Глава 2 Алайна Ритц

Ее, не церемонясь, снова швырнули на каменный пол. Алька не успела сгруппироваться, ударилась коленями и локтями, слезы так и брызнули.

– Посиди тут до вечера, – прозвучал сиплый голос, – да не нагадь! Мыть потом за тобой.

– Иди к крагхам, – огрызнулась устало. – Помоешь.

Хорошо, что тюремщик уже запирал снаружи дверь, иначе наверняка бы захотел вернуться и объяснить неудачливой воровке, что стоит, а чего не стоит говорить.

Всхлипывая, Алька отползла в угол, привалилась спиной к стене и застыла, стиснув руками голову. Лоб и щеки пылали, треклятая печать Надзора по-прежнему ввинчивалась обжигающе-горячими корешками под череп, но уже не так, как в том доме.

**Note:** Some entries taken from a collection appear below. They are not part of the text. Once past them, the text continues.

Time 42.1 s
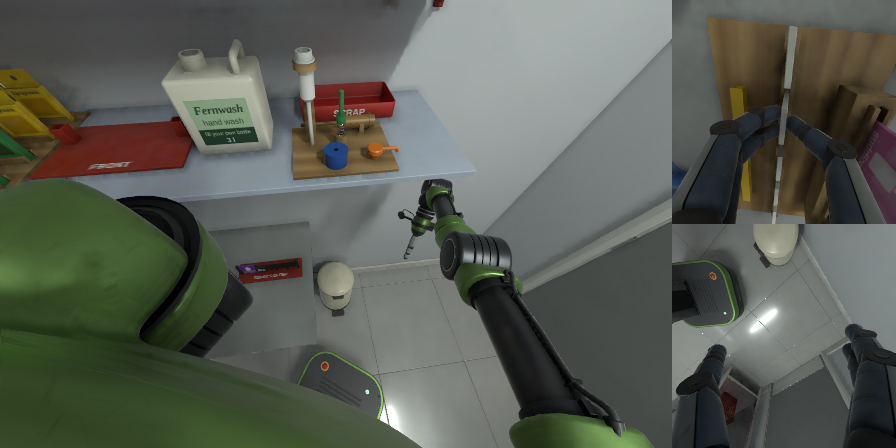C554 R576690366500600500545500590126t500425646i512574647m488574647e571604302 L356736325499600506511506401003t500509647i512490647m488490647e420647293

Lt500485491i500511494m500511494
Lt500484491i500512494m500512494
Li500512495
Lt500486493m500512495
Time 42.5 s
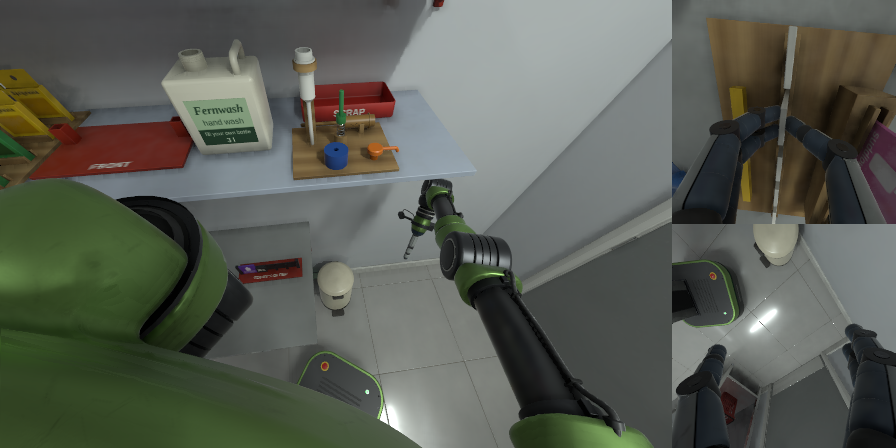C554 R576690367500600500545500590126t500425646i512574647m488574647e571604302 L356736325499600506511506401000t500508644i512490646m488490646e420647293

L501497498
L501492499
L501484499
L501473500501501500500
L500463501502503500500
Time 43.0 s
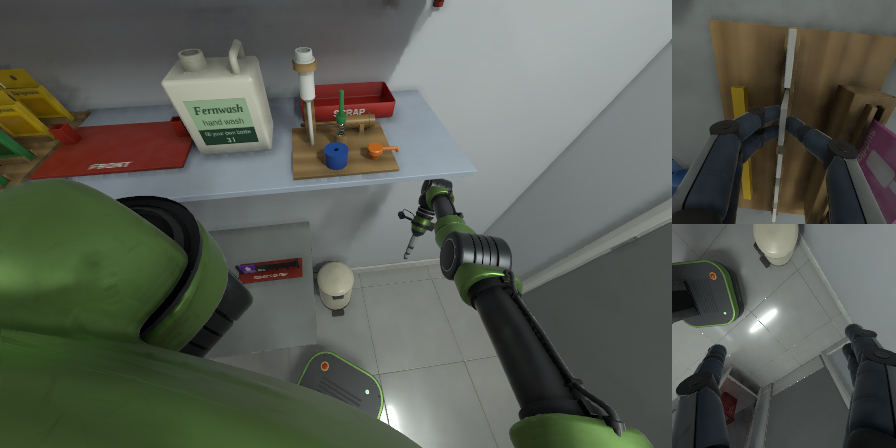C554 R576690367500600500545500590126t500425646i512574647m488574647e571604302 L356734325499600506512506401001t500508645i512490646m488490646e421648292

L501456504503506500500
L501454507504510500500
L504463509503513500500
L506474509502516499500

Там ей вообще казалось, что умирает и нет спасения ни ей, ни брату. Впрочем, его и так не было.

«Чтоб тебя крагхи сожрали», – подумала с внезапной ненавистью Алька о том мужике, который так ловко ее стреножил и отволок к судье Бриссу.

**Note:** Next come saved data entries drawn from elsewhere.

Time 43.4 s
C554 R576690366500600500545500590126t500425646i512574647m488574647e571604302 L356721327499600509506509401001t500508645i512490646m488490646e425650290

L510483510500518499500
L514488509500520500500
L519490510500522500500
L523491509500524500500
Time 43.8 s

Конечно же, при ее везучести, она попала в дом к стражу Надзора. То-то ее так и проняло. То-то он ее чуть не пришиб. Алька почти кожей ощущала исходящую от него ненависть, яркую, пламенеющую. А как он ей на шею наступил? Чуть не сломал, козлина. Ну и теперь… А что теперь? Ей отрубят руки. Алька была готова поклясться, что именно этот страж позаботился о наказании. Обычно пойманным с поличным ворам всыпали розог. Если ловили повторно – да, рубили руку. Но не две.

– Чтоб тебя крагхи сожрали, – повторила она шепотом и облизнула растрескавшиеся губы.

Это же надо быть такой сволочью!

Тем более что на момент поимки у Альки при себе не было ни одной краденой вещи.

Голова по-прежнему болела. Дергало горячо и надоедливо со стороны печати и дальше за глазом, до затылка. Алька прислонилась больной стороной к холодным камням в надежде, что полегчает. Надо было думать – причем быстро, – как спасти Тиба. Она ведь обещала маме и папе, что будет заботиться, ежели что случится. И вот случилось.

Наверное, сам Небесный Пастырь вмешался, отправив Тиберика и Альку к ручью в тот солнечный осенний денек. И верно, тот же Пастырь позаботился о том, чтобы Тиберик увлеченно играл с пойманным лягушонком, пока Алька решила сходить за хлебом и ветчиной.

Увиденное зрелище отпечаталось в памяти, словно полотно безумного художника. Мама и папа лежали на траве, изломанные, страшные, бледные и вымазанные в земле и крови. Кровь была повсюду – на одежде, на траве, на смятой скатерти. Алька успела глянуть в неподвижные глаза мамы и, казалось, медленно каменела и умирала сама. А потом откуда-то сверху, из древесной кроны, вывалилось нечто. Он был похож на человека, очень похож. Только за спиной огромные крылья и вместо волос перья, и эти перья обрамляют перекошенное от ярости лицо. Глаза кровью налитые и совершенно безумные. В тот миг она даже не поняла, что существо было в одежде, видела только коричневые перья на руках, слипшиеся от пролитой крови.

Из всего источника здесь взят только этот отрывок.